Earlier, he received 750,000 restricted shares on April 14, 2025 and 300,000 restricted shares on October 1, 2025, each vesting in two equal annual installments beginning in 2026. An entity associated with him, Srivatsav, LLC, converted 1,357,538 shares of Series X Non-Voting Convertible Preferred Stock into common stock on September 19, 2024, and later transferred 20,000 common shares to a designee of NVK Finance, LLC as consideration for the lender’s consent to an amended loan agreement.

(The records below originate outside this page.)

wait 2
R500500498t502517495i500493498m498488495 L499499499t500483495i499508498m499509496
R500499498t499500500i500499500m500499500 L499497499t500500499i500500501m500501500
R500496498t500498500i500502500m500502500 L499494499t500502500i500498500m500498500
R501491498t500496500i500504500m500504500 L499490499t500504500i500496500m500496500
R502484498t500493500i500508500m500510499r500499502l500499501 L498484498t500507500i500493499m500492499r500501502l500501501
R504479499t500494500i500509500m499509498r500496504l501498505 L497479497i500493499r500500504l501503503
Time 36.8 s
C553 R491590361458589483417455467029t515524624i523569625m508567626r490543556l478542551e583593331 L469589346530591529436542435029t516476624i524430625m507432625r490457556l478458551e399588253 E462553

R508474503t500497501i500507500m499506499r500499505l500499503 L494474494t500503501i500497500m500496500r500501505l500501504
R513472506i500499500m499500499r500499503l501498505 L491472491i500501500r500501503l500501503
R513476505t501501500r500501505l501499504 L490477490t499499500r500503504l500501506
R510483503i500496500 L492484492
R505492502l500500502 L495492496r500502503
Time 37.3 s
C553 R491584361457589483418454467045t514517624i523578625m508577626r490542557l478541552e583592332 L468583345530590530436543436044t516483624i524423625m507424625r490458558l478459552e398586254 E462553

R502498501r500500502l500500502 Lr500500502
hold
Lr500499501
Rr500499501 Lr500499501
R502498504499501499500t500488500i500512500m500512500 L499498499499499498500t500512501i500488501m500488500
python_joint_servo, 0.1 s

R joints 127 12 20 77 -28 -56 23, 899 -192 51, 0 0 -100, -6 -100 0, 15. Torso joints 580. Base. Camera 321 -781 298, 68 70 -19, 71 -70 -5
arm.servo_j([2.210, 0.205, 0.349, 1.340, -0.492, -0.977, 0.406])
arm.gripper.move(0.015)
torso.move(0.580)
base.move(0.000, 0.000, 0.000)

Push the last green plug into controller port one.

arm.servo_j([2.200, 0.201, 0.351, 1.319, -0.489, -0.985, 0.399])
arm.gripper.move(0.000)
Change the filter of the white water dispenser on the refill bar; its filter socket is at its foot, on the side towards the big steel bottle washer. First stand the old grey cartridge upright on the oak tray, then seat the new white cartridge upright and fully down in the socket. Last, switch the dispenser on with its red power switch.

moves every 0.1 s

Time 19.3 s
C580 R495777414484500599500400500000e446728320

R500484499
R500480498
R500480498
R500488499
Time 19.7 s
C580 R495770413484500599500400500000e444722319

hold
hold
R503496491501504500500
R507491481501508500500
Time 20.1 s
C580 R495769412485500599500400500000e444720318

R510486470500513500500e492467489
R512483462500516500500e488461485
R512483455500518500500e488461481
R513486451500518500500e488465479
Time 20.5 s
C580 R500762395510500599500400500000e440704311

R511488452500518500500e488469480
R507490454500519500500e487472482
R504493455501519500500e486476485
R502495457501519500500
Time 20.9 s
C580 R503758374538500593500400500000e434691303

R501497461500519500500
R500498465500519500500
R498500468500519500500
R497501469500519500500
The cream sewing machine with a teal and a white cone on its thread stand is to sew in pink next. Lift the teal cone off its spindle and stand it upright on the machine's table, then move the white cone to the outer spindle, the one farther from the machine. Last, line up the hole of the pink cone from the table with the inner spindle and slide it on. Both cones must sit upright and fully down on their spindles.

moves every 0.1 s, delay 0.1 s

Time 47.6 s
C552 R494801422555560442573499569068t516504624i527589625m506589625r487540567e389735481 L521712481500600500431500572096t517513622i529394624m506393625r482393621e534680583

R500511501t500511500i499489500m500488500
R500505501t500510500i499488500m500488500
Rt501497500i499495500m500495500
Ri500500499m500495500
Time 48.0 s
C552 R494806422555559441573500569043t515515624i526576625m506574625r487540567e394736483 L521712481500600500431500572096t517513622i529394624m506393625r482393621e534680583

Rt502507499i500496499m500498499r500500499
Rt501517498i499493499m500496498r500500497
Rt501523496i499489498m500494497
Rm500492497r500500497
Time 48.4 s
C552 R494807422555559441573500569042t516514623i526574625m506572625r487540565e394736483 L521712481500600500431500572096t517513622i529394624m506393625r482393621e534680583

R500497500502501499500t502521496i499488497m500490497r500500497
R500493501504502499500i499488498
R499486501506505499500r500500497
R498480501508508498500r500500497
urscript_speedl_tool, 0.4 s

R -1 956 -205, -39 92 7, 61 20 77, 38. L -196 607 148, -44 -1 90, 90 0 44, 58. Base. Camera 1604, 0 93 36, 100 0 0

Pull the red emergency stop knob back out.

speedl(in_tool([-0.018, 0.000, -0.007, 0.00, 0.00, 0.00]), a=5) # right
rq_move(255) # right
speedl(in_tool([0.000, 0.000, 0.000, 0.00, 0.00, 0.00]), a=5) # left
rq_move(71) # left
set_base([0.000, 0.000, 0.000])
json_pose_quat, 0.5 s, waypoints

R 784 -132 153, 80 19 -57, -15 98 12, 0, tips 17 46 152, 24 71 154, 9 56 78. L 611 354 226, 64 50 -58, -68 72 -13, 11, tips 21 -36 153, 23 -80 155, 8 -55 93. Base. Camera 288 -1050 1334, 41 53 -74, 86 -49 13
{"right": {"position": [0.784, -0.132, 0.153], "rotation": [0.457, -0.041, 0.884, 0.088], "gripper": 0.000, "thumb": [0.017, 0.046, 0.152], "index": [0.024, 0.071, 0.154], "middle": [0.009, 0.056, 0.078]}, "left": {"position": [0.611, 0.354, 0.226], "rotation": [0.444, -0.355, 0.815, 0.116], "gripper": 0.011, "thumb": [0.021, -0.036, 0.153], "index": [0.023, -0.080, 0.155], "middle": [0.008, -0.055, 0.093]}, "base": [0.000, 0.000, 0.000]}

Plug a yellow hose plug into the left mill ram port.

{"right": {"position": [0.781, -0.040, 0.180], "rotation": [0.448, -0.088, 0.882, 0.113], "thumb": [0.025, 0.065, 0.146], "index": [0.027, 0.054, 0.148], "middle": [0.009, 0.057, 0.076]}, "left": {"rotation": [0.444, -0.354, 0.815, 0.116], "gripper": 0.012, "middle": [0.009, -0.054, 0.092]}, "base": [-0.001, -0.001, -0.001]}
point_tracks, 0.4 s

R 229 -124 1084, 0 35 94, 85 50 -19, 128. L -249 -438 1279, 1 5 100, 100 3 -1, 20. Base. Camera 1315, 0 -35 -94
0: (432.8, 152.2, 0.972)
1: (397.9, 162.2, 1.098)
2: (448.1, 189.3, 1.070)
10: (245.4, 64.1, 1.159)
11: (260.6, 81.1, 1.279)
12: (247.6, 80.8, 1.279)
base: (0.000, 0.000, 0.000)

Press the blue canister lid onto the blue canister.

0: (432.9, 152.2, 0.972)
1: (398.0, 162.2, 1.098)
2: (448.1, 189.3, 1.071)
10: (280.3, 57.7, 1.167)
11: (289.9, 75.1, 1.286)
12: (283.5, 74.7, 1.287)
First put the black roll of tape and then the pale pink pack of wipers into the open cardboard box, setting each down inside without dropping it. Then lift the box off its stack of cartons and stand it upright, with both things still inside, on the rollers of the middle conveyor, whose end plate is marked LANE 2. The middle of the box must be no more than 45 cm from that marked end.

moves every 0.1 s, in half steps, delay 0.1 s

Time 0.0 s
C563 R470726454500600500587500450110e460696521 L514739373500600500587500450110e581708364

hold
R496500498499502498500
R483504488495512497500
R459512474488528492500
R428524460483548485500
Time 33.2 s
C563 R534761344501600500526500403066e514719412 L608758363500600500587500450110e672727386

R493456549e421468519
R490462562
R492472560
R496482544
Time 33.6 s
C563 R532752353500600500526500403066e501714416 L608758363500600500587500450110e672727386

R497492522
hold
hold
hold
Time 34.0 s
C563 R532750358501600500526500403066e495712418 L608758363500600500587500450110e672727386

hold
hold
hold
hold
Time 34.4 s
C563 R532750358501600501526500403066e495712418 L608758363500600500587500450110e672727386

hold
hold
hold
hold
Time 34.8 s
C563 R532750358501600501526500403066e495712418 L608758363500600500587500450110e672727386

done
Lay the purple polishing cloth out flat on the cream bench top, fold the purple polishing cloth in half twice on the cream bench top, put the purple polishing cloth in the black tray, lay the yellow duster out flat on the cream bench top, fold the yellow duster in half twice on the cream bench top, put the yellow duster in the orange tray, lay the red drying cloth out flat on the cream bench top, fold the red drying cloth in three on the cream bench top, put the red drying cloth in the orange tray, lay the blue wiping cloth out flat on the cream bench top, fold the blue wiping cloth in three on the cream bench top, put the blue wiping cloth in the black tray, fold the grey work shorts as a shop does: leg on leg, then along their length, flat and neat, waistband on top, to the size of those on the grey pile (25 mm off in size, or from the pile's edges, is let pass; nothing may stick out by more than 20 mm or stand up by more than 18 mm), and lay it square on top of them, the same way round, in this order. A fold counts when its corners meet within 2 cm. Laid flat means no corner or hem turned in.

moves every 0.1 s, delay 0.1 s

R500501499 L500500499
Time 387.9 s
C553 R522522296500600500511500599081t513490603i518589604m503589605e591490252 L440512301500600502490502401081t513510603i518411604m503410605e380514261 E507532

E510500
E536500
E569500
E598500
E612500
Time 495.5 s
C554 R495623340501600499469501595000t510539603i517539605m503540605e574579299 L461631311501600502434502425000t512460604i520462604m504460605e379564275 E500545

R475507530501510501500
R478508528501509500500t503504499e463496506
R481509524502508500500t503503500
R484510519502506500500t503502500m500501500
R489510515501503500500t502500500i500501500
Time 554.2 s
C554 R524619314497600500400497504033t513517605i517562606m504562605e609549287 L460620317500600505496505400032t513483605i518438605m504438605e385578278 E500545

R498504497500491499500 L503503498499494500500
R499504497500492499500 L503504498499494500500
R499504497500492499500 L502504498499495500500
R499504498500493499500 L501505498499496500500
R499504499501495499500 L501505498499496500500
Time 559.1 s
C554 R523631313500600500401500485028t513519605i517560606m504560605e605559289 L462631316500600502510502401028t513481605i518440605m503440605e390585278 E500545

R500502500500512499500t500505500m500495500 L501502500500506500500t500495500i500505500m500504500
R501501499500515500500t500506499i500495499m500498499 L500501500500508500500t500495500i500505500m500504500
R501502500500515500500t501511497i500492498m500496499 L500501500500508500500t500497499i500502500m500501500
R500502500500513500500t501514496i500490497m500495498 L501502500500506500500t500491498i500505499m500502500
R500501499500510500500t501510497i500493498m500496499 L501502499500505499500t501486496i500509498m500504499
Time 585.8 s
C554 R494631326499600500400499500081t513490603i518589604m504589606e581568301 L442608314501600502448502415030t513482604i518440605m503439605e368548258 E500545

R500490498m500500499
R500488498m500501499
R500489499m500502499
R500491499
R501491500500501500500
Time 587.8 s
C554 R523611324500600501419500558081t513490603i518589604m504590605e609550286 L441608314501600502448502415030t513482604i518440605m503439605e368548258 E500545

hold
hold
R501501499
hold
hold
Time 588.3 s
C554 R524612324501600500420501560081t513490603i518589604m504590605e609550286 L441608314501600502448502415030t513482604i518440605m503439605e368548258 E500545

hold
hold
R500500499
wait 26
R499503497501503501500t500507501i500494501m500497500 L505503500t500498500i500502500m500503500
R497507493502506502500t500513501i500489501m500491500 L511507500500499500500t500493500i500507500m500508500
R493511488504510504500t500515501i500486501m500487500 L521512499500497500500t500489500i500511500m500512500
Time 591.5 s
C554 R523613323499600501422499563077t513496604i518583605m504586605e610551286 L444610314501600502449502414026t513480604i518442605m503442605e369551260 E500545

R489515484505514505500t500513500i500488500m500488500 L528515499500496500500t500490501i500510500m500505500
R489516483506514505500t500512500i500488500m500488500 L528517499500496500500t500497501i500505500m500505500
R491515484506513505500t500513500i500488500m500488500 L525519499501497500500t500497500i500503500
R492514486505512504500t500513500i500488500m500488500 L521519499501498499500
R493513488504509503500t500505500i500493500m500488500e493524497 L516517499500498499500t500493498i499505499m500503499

Scienture Holdings, Inc. (SCNX) announced that it has posted a revised investor presentation on its website and plans to use it in meetings with analysts, potential investors, and other interested parties. The presentation, attached as Exhibit 99.1, provides summary information about the company that should be read together with its reports filed with the SEC.
The company emphasizes that the materials are furnished under Regulation FD, not filed, meaning they are not subject to certain liability provisions of the securities laws and are not automatically incorporated into other SEC filings. The presentation includes forward-looking statements about projects, potential financial performance, and growth opportunities, and the company reminds readers that actual results may differ due to various risks described in its latest Annual Report on Form 10-K for the year ended December 31, 2024 and subsequent Quarterly Reports on Form 10-Q.